Keluhan semacam itu ternyata setua kitab Yesaya. Umat protes: mengapa kami berpuasa dan Engkau tidak memperhatikannya? Jawaban Tuhan telak: pada hari puasamu engkau masih tetap mengurus urusanmu dan mendesak-desak semua buruhmu. Bahkan berpuasa sambil berbantah dan berkelahi. Puasa itu berhenti di perut, tidak sampai ke tangan, tidak sampai ke tetangga. Ibadahnya berhenti di pintu rumah sendiri.

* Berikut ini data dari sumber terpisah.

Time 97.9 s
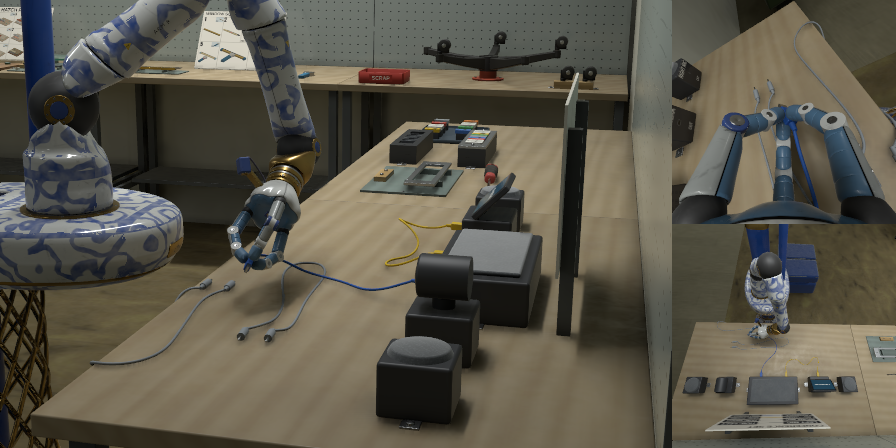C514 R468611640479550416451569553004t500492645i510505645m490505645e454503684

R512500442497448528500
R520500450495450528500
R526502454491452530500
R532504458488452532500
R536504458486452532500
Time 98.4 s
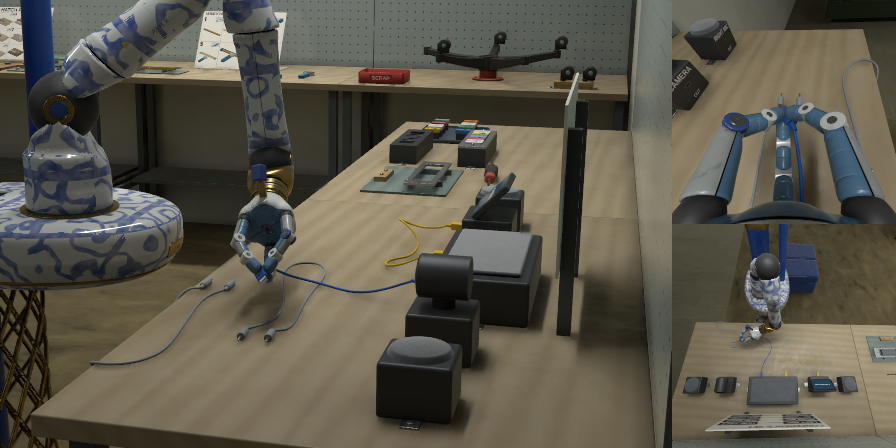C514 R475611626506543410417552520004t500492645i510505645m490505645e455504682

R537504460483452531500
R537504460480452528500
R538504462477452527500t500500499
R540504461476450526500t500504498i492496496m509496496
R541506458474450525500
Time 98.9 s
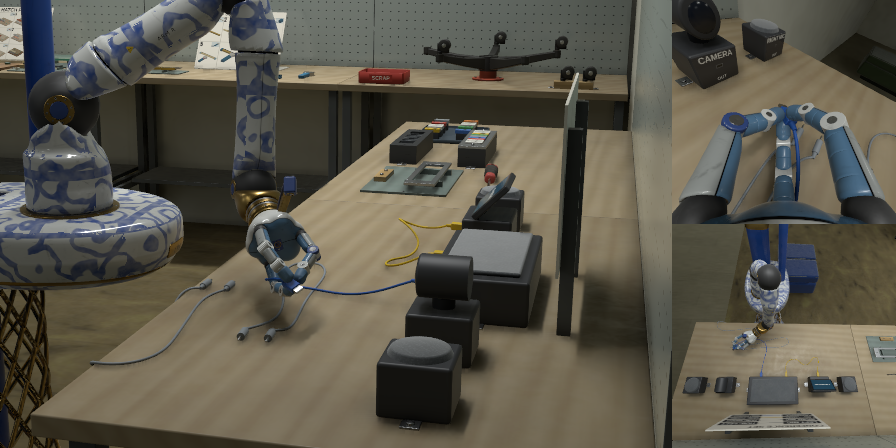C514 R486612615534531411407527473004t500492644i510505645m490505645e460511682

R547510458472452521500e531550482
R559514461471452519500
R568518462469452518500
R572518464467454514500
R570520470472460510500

Lalu Tuhan menyebut puasa yang dikehendaki-Nya, dan daftarnya mengejutkan: membuka belenggu kelaliman, memerdekakan orang teraniaya, memecah roti bagi yang lapar, membawa pulang orang miskin yang tidak punya rumah. Puasa sejati bukan soal apa yang tidak masuk ke mulut kita, melainkan apa yang keluar dari tangan kita. Perut boleh kosong, asal tangan penuh. Barulah, kata Yesaya, terangmu akan merekah seperti fajar.
Yesus menambahkan satu kunci: puasa adalah soal rindu kepada Sang Mempelai, bukan pameran dukacita. Ketika Mempelai itu terasa jauh, di situlah puasa menemukan artinya.
Puasa kita tahun ini, siapa yang ikut merasakan buahnya selain diri kita sendiri?
Tuhan, jadikanlah puasaku roti bagi orang lapar, bukan sekadar lapar bagi diriku sendiri. Amin.